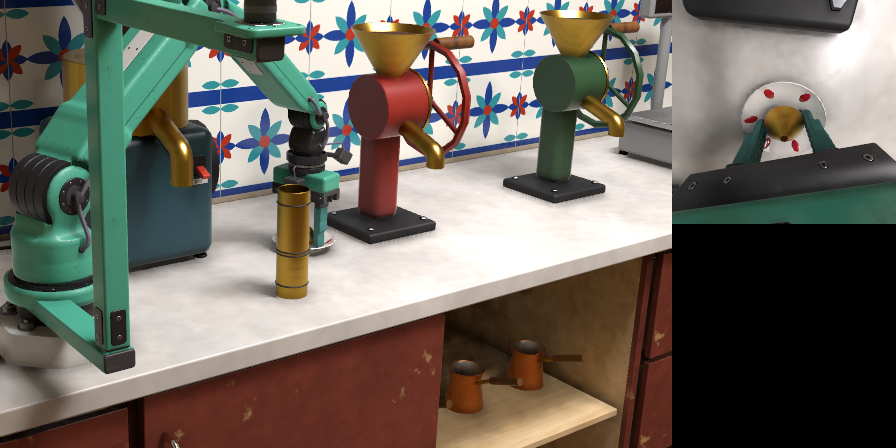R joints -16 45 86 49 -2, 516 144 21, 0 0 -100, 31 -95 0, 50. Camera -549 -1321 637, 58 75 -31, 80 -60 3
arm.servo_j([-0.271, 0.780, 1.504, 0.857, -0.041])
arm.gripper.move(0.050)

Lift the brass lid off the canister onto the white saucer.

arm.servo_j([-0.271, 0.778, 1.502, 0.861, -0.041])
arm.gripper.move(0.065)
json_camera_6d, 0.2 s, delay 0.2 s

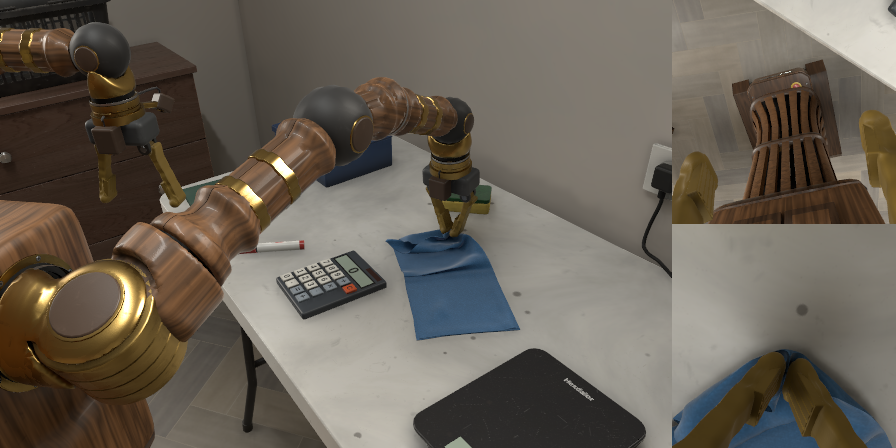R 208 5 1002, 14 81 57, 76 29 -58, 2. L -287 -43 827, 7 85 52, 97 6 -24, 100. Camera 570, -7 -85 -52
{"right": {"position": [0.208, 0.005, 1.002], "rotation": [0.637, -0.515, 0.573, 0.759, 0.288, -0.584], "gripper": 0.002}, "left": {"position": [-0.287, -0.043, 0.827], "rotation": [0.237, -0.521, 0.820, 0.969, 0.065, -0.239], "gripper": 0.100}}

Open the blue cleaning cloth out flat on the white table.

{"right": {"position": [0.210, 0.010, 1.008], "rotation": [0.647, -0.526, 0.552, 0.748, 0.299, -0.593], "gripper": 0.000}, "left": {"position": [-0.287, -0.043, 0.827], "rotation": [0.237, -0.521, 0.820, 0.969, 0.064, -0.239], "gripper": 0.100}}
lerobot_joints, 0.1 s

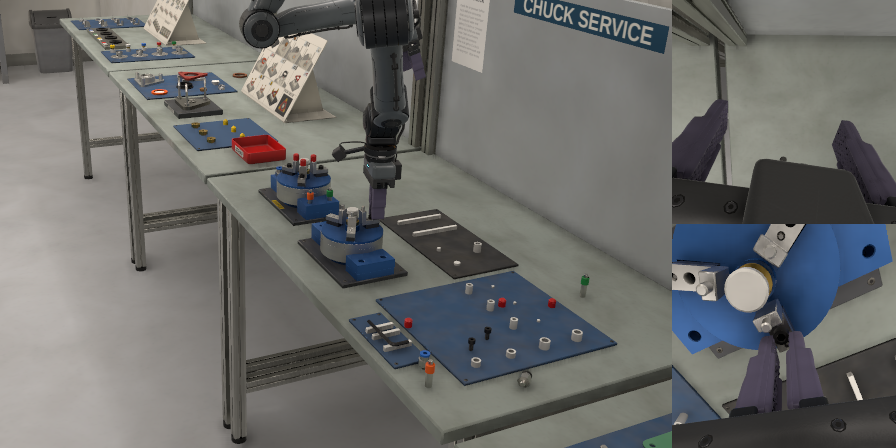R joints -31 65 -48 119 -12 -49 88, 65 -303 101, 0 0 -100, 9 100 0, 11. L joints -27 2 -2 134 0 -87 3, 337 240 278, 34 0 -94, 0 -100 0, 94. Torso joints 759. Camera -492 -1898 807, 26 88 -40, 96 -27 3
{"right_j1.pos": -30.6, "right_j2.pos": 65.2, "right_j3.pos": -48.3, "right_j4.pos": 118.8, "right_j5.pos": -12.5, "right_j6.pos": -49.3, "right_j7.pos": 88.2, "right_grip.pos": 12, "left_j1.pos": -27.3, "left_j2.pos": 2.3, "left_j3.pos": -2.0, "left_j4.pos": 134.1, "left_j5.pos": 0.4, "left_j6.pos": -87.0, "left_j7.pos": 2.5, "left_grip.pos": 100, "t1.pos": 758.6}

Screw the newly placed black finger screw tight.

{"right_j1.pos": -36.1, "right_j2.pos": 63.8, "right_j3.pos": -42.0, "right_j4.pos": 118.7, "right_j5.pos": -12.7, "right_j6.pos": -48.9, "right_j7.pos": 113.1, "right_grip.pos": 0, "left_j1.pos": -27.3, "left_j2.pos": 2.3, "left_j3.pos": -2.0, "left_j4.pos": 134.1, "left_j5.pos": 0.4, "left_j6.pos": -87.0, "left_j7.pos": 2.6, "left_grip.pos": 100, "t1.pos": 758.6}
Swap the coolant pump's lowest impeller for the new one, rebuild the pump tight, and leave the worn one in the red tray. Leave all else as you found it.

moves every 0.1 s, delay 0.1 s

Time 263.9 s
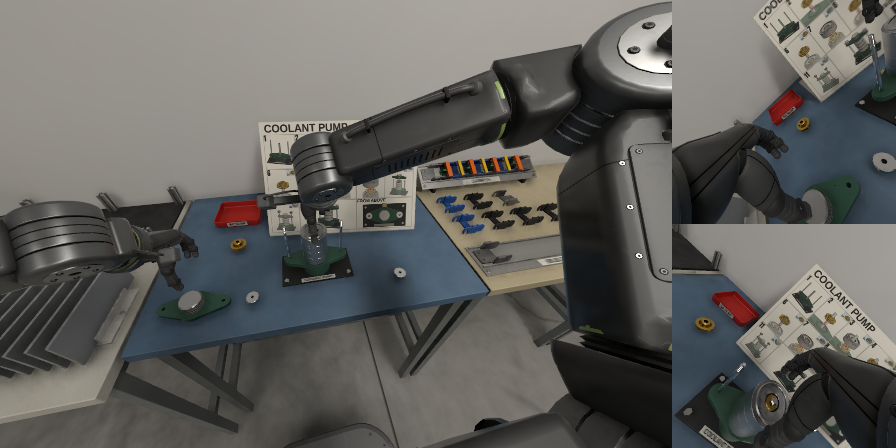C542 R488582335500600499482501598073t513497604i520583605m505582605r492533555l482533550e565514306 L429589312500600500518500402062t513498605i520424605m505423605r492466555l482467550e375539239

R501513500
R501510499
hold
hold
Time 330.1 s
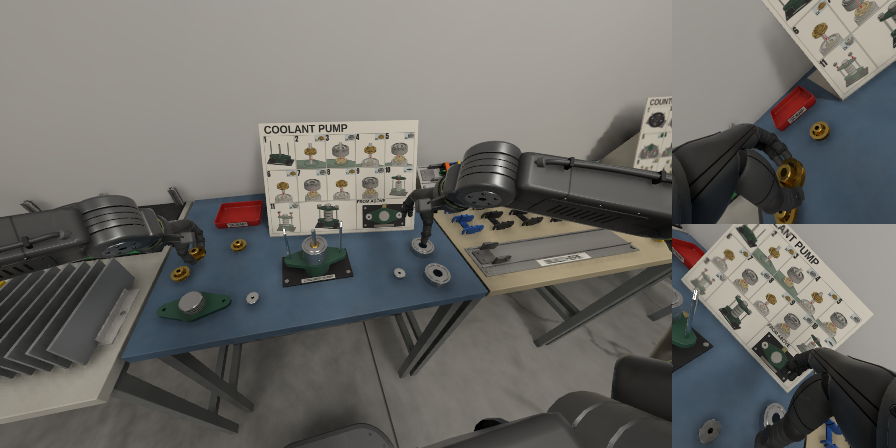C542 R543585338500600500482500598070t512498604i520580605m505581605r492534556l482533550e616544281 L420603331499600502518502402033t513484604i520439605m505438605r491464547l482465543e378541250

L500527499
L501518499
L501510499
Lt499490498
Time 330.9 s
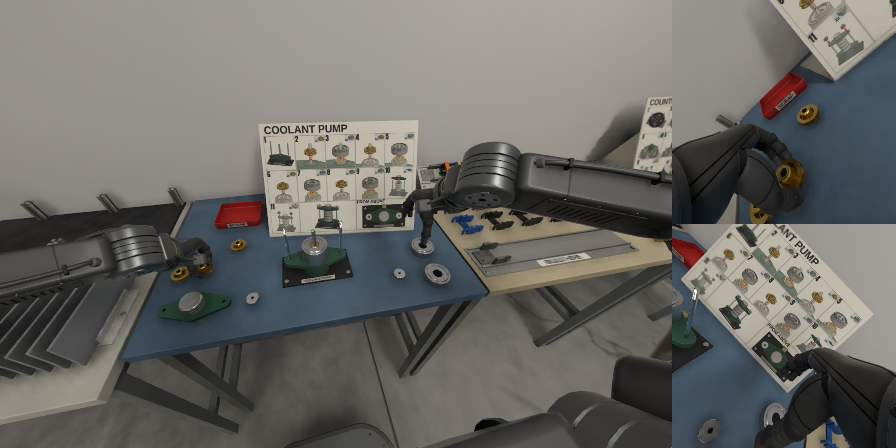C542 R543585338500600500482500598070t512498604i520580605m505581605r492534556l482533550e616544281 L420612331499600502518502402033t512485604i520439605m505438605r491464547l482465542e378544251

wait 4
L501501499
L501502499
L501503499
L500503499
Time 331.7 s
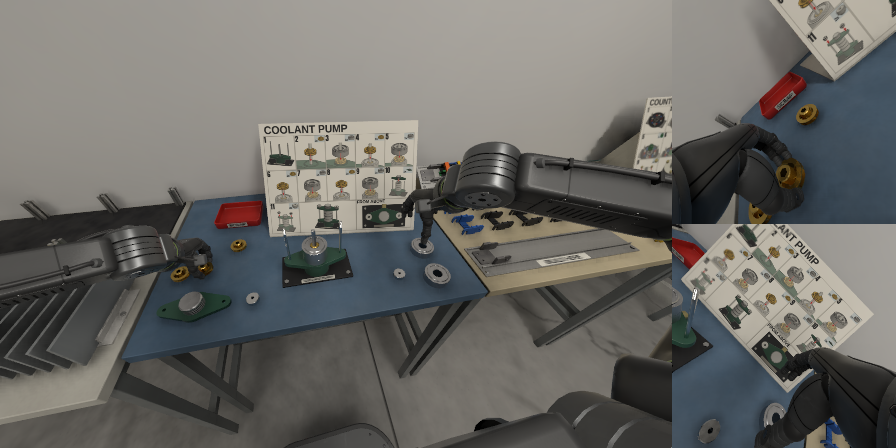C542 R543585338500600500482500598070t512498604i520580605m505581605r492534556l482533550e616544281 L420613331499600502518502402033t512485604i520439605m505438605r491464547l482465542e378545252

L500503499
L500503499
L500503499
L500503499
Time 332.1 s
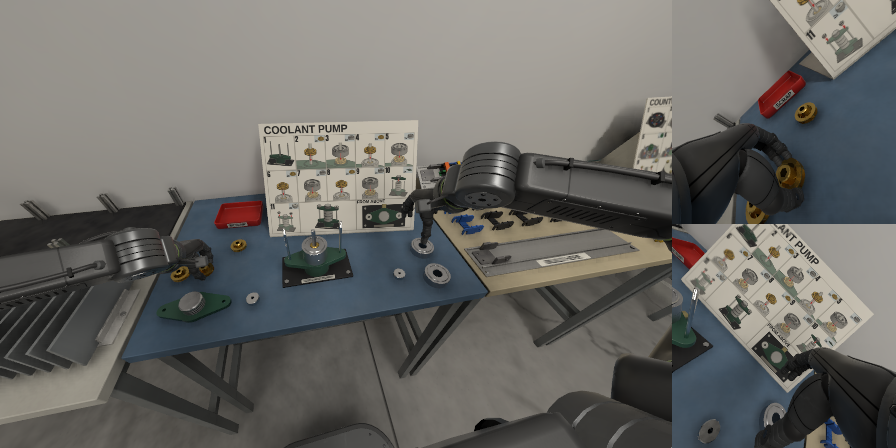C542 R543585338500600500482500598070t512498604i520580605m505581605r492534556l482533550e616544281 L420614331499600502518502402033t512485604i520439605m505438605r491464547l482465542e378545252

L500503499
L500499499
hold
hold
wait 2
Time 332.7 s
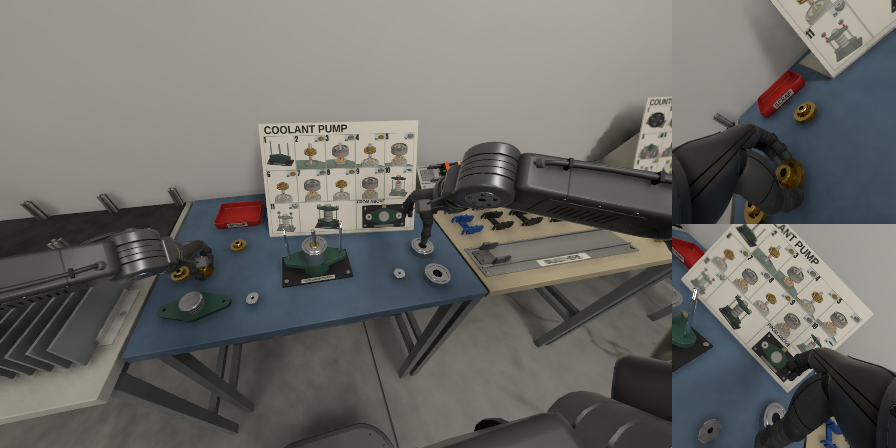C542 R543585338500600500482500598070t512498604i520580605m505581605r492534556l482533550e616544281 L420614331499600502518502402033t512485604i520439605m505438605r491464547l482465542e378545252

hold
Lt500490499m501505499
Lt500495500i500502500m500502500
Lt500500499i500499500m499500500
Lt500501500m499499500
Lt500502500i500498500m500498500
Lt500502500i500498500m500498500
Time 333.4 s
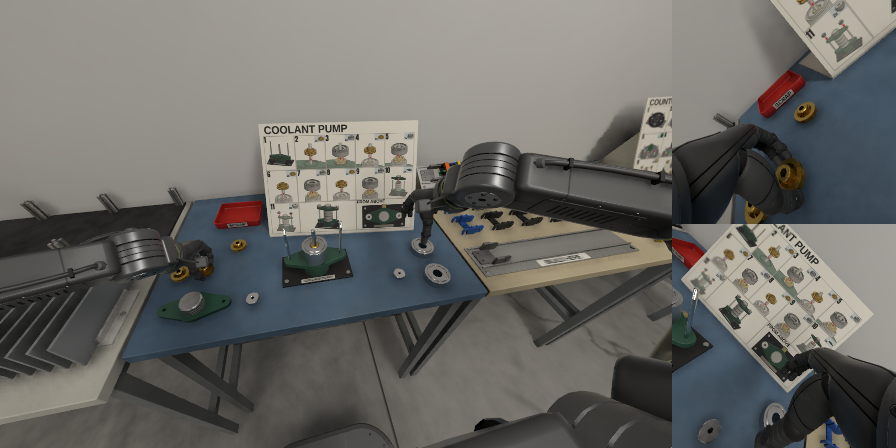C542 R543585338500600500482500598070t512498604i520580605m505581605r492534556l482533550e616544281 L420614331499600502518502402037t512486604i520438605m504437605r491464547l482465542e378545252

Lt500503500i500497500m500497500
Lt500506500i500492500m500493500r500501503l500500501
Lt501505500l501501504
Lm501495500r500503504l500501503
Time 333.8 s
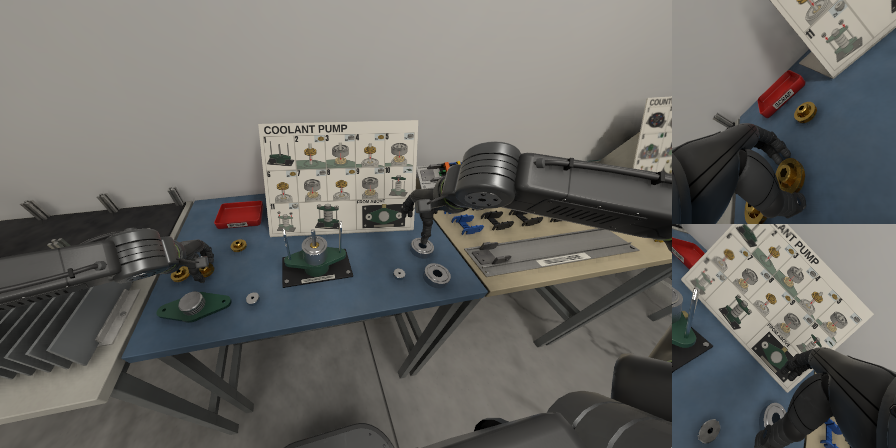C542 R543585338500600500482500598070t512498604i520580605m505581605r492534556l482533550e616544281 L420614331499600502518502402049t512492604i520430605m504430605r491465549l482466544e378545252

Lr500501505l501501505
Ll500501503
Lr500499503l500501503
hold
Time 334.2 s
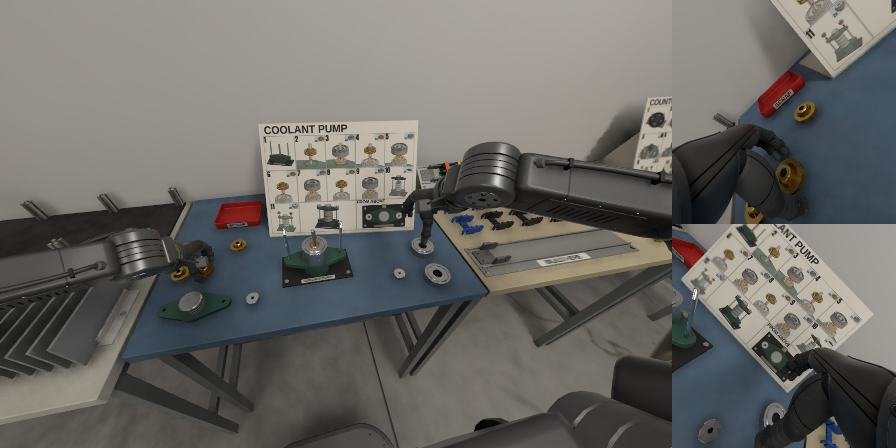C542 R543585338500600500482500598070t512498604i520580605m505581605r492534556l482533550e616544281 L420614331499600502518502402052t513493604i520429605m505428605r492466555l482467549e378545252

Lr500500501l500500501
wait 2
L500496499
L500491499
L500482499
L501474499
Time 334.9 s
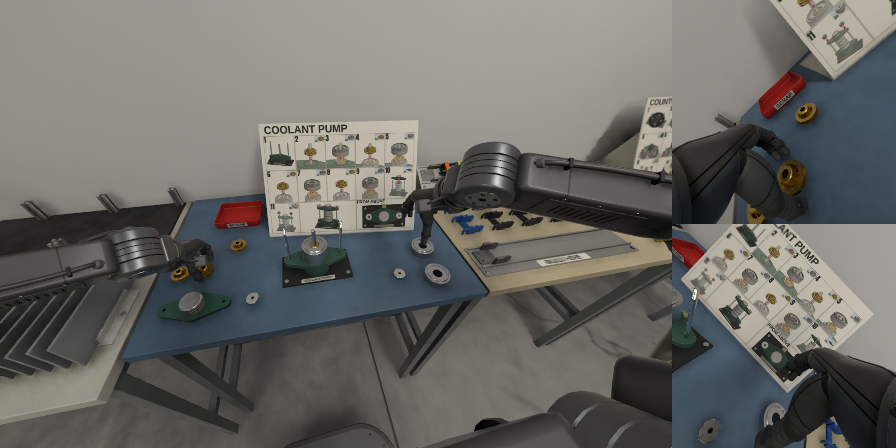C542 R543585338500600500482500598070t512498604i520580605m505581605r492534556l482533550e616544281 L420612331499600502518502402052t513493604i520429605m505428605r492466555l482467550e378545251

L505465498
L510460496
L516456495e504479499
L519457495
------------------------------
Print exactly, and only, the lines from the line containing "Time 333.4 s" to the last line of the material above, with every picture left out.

Time 333.4 s
C542 R543585338500600500482500598070t512498604i520580605m505581605r492534556l482533550e616544281 L420614331499600502518502402037t512486604i520438605m504437605r491464547l482465542e378545252

Lt500503500i500497500m500497500
Lt500506500i500492500m500493500r500501503l500500501
Lt501505500l501501504
Lm501495500r500503504l500501503
Time 333.8 s
C542 R543585338500600500482500598070t512498604i520580605m505581605r492534556l482533550e616544281 L420614331499600502518502402049t512492604i520430605m504430605r491465549l482466544e378545252

Lr500501505l501501505
Ll500501503
Lr500499503l500501503
hold
Time 334.2 s
C542 R543585338500600500482500598070t512498604i520580605m505581605r492534556l482533550e616544281 L420614331499600502518502402052t513493604i520429605m505428605r492466555l482467549e378545252

Lr500500501l500500501
wait 2
L500496499
L500491499
L500482499
L501474499
Time 334.9 s
C542 R543585338500600500482500598070t512498604i520580605m505581605r492534556l482533550e616544281 L420612331499600502518502402052t513493604i520429605m505428605r492466555l482467550e378545251

L505465498
L510460496
L516456495e504479499
L519457495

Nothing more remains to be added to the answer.